The peculiarities are few, but significant. There is a communication with branches that, in the normal flux of a Childhood and Youth Office, does not usually exist: Federal Police, Conare (National Committee for Refugees), UNHCR (United Nations High Commissioner for Refugees), Red Cross and the Caritas Arquidiocesana of Sao Paulo. Furthermore, debates with the youth on the cases of those received as refugees are usually in French or English.
Those accepted as refugees are generally from Africa, predominantly from the Democratic Republic of Congo and Angola, are young people close to reaching age of majority and have a past marked by suffering and persecution in their homeland. That arises the first difficulty, as the Consul of their country of origin cannot be counted upon seeing that the refugee is being persecuted. Besides, the refugees usually arrive without documents and in situation of great vulnerability, sometimes victims of international human traffic dealers, who detain their documents during the journey.
The young come generally from a middle class life and have known wars and persecutions without resemblance from the life stories of the others who have been received. But they also count with a great wish to adopt Brazil as their home, to grow up and to develop themselves here, even though they never stop missing the family they left behind.

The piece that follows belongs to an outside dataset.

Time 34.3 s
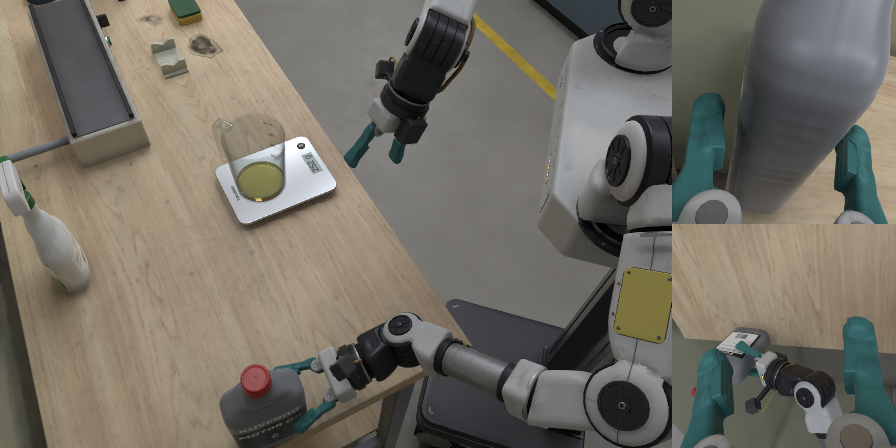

The same way there are differences, especially cultural and linguistic, there are points in common with the young Brazilian received: they are people with personalities still in formation, filled with hopes and dreams, believing in better days, replacing maturity for impulse. That is why the hardest obstacle to overcome, right after the language when the refugee does not come from Portuguese speaking African countries, is exactly employment. Thanks to the partnerships of SANCAST with the Labor Ministry and with non-governmental international organizations, the inclusion of these young people in the work market, even as a preparation for adulthood is possible while they wait for their refugee request to be analyzed by CONARE.
The jurisdiction of SANCAST is exclusive for the city of Sao Paulo and its aims to attend the young foreigner who’s vulnerability demands the socioprotective measure of institutional shelter, materializing both article 6 of the Palermo Protocol approved in Brazil by Decret 5.017, of 2004, in which it is determined the assistance and protection to the victims of human trafficking, and articles 21 to 23 of the Refugee Status of 1951, that stablished the rights to shelter, education and public assistance to refugees.